И яростно перекрестил Нану возле розового пупка.

Старая графиня нижайше ему поклонилась:

— Прости, батюшка Григорий. Ужо вот я скажу своим людям, чтобы блудодейку на чердак вынесли. Уж ты не гневайся на меня. Распутин одернул поясок, тронул рукава рубахи.

— Ладно, — сказал. — Веди уж… чего там!

В растворе позлащенных дверей виднелись головы гостей, на столе попыхивал паром медный самовар, неопрятной грудой, словно в худом трактире, лежали простонародные баранки… Распутин, поскрипывая сапогами, шагал к столу, легко и пружинисто, и в этот момент сам чувствовал, что он — молодец!

3. «НАНА» УЖЕ ТРЕСНУЛА

Гости графини еще не успели к нему присмотреться, когда Распутин ловким взором конокрада, оценивающим чужую лошадь, которую непременно надо украсть, уже оценил их всех сразу и теперь приближался к ним, часто приседая, потом резко выпрямлялся, и ладони его сочно пришлепывали по коленям. Сейчас он был похож на орангутанга, спрыгнувшего с дерева и решившего прогуляться по земле. Внезапно ощутив свою силу (и свою власть над этими людишками, ждавшими его!), он уже выпал из-под опеки Восторгова, заговорив так, как ему хотелось — почти бездумно:

— Чаек пьете… ну-ну, лакайте. Чай — травка божия. Ты замужня?

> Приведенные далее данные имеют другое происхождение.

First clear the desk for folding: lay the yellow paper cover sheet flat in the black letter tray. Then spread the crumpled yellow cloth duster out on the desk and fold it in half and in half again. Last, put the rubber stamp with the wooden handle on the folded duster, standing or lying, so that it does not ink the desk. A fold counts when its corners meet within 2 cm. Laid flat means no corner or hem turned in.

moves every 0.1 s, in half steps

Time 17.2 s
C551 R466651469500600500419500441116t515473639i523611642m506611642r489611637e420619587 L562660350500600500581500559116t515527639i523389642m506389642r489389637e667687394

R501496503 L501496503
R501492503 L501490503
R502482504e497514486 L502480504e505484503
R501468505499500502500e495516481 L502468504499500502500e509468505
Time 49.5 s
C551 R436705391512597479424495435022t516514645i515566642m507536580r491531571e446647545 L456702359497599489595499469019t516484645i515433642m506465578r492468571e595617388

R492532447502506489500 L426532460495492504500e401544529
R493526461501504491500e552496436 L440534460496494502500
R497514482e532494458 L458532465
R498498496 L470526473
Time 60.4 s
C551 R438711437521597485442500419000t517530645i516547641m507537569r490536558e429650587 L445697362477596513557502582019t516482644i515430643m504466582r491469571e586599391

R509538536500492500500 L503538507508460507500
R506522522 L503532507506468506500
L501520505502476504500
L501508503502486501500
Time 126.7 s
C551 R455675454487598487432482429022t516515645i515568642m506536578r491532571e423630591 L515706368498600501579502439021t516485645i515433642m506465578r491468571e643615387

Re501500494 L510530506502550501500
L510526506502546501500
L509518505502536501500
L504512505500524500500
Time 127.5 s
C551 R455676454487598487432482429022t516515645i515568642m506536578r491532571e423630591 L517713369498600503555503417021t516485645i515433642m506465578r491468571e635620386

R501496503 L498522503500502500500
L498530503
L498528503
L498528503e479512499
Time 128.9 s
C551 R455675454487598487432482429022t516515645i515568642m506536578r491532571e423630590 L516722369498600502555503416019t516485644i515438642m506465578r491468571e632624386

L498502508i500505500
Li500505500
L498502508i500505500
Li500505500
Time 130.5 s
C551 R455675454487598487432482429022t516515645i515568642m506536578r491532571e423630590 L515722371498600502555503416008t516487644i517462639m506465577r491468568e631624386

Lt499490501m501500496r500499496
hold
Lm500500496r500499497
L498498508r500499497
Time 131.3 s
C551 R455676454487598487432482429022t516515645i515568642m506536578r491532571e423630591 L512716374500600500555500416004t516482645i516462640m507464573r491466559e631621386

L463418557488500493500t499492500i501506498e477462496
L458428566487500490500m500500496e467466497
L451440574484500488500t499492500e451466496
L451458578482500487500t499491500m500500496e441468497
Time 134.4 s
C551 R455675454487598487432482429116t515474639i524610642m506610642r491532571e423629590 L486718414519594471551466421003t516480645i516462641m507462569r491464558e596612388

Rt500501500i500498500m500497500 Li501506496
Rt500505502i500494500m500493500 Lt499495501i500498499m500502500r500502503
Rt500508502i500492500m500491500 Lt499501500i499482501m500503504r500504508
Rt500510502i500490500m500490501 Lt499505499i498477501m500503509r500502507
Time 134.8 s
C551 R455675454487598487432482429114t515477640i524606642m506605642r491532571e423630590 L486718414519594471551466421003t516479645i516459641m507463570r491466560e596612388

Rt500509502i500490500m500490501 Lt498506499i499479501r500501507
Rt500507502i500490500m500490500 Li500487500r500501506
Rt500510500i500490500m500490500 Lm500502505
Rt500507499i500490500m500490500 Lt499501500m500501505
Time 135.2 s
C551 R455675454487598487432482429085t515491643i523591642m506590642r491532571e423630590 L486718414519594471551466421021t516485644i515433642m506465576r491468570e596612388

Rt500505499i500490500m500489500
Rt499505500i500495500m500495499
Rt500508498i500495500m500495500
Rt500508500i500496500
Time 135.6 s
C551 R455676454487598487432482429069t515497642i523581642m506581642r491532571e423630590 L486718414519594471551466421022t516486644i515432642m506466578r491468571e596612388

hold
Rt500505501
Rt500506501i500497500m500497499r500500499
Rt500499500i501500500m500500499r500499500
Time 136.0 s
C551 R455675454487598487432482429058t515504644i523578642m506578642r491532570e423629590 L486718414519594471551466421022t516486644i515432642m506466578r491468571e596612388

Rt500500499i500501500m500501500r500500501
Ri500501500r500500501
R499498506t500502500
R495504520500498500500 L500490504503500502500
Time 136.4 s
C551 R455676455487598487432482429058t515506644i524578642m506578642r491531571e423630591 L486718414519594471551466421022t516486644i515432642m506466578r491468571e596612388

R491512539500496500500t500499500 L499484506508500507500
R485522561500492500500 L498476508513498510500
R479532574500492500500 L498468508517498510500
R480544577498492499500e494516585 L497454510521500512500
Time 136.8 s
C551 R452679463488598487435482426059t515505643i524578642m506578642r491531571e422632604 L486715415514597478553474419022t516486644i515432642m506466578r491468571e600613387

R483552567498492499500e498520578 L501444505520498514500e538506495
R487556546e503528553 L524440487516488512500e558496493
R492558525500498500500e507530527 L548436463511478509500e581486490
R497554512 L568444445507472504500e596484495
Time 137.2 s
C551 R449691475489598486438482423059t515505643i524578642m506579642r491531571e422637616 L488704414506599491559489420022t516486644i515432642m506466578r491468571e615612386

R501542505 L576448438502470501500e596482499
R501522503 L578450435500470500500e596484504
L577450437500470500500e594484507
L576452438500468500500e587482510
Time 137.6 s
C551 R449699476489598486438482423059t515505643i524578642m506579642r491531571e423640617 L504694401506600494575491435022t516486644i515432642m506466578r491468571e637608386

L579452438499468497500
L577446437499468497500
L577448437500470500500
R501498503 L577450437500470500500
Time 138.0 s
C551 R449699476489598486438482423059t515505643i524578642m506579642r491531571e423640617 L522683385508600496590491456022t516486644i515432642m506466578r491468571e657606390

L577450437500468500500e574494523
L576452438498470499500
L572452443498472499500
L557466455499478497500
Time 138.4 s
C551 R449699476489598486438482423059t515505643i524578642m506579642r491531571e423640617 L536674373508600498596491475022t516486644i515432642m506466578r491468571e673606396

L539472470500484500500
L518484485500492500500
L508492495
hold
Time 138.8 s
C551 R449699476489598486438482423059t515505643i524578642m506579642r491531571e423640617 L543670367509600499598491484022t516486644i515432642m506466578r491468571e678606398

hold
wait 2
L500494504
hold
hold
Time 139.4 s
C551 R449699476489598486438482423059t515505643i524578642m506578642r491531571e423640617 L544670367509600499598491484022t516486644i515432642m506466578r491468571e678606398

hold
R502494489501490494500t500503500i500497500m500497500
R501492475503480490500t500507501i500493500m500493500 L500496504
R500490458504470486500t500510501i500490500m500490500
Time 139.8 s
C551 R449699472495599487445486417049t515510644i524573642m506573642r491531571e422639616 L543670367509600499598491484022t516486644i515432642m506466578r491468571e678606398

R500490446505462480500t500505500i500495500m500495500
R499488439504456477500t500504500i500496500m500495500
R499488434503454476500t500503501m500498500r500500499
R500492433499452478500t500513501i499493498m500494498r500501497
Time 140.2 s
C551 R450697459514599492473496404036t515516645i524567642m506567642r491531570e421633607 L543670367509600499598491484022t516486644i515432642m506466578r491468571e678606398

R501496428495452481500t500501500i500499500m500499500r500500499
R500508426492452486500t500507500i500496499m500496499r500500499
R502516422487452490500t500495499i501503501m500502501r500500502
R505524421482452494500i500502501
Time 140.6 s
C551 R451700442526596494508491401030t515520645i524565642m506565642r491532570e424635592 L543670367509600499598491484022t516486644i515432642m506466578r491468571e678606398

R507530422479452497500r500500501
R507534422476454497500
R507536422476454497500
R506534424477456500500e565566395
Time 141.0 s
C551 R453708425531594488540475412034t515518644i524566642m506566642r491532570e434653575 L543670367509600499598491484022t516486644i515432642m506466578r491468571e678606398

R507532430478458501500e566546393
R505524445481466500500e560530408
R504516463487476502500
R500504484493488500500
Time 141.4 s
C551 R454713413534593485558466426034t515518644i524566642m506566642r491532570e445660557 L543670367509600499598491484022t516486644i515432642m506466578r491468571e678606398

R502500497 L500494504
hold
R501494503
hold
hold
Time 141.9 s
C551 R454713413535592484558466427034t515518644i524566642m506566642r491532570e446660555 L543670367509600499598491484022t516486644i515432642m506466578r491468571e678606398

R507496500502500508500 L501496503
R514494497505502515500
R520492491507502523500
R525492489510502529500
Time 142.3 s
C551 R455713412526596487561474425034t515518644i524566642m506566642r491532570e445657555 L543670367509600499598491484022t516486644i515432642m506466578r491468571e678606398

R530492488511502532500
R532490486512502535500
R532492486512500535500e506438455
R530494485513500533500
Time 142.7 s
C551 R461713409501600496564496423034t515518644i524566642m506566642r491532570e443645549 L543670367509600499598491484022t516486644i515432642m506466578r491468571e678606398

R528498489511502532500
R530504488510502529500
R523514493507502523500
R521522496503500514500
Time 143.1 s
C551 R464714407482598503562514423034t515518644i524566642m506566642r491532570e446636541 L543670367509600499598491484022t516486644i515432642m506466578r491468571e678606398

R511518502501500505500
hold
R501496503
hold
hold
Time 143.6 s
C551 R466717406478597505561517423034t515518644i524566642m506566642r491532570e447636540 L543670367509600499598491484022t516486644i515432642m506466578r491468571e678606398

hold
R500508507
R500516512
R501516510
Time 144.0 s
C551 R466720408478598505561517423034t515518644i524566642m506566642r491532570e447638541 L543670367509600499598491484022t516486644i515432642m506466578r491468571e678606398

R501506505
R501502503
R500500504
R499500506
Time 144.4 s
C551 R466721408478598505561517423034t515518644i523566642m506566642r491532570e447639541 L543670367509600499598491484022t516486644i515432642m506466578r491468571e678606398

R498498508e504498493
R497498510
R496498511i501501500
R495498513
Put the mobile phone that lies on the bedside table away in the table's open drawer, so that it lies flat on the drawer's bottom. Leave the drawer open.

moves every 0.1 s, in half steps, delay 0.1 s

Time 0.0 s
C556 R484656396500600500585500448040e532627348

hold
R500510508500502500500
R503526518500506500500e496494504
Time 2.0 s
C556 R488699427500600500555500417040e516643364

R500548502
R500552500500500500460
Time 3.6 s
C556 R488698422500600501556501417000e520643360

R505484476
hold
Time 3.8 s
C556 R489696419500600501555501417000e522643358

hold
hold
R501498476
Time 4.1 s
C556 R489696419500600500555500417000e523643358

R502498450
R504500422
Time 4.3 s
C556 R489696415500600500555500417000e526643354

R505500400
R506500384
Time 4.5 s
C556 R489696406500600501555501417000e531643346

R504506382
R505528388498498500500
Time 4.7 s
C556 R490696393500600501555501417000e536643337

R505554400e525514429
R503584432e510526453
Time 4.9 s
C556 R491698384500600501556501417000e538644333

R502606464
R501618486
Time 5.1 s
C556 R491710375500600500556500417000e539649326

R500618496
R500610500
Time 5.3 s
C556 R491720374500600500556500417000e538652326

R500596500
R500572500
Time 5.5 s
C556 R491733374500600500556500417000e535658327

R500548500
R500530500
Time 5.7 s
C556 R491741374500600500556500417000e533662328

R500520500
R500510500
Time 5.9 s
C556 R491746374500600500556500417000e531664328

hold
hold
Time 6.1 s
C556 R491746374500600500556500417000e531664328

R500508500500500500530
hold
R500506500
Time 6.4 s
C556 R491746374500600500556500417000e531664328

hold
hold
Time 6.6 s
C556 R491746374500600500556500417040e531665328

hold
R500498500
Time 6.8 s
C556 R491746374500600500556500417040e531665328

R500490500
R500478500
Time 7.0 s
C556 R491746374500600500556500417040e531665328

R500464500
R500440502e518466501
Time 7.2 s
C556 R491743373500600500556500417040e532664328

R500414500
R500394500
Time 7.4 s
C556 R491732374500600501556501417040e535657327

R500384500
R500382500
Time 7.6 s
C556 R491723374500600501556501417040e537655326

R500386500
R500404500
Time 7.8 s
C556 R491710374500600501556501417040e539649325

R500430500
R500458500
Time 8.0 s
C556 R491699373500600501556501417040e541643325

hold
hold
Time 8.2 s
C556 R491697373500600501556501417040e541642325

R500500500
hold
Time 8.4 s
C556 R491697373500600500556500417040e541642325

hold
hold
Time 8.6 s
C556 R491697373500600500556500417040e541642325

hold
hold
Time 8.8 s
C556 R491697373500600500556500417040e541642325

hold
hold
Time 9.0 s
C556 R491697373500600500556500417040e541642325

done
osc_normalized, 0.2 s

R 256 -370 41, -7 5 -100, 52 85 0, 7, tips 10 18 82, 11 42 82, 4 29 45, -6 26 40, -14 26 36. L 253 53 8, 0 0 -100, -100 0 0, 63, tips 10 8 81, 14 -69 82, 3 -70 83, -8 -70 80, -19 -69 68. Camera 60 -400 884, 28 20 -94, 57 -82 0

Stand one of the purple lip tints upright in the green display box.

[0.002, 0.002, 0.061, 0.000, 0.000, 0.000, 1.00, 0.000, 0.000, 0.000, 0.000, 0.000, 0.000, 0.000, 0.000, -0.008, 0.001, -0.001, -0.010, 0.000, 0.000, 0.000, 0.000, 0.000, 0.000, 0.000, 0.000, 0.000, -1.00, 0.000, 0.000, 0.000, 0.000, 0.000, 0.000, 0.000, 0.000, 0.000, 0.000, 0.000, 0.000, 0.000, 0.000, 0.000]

А почто без мужа приволоклась? Вот бы я поглядел на вас, на обоих-то…

Нехорошо, мать, нехорошо, — сказал он, остановясь подле Головиной. — Нешто так жить можно? (Головина страшно испугалась.) Смотрикась, какая ты баба вредная… Но обидой ничего не исправишь. Не обижай! Любовью надоть… любовью, дура ты! Да что с тобой толковать? Все едино не поймешь…

И пошел дальше, поскрипывая. Еще на Москве убедился Гришка, что грубейшее «ты» звучит убедительнее обращения на «вы». В этот момент речь его обрела соль и перец.

— Ну ты! Кобыла шалая, — облаял он нервную Лохтину. — Курдюком-то не крути, а сиди смиренно, коли я с тобой говорю. Возжа, што ли, под хвост тебе попала?

— Благослови, батюшка, — взрыднула Лохтина.

— Это потом… — небрежно отмахнулся Распутин.

Пистолькорс, повидавший немало медиумов, магов и спиритов, смотрел на Гришку в изумлении: такого хама он еще не видывал.

— А кулаки-то у тебя… ого, какие! Пистолькорс словно и ждал, что его похвалят:

— Этими руками задушил я пятнадцать латышей.

— За что?

— Бунтовали! Задушу, бывало, и в журнал себе вписываю: имя, фамилию, возраст, женат, холост…

— Зачем?

— Для памяти! Попалась мне знаменитая рижская красавица Ревекка Рабонен, дочь пастора, еще девчонкой путалась с социалистами. Я отвел ее в казарму. Что хотите, говорю, то с ней и делайте. Но солдаты — дрянь. Взяли и отпустили ее. Я выскочил… вижу, бежит моя красотка через картофельное поле. Я — за ней! Догнал. Шашку выхватил. Как полосну по затылку… в картошку и зарылась. Только, помню, косы у нее разлетелись…

Распутин сунул землистые ладони за поясок.

— Ну и сволочь же ты! — произнес он четко.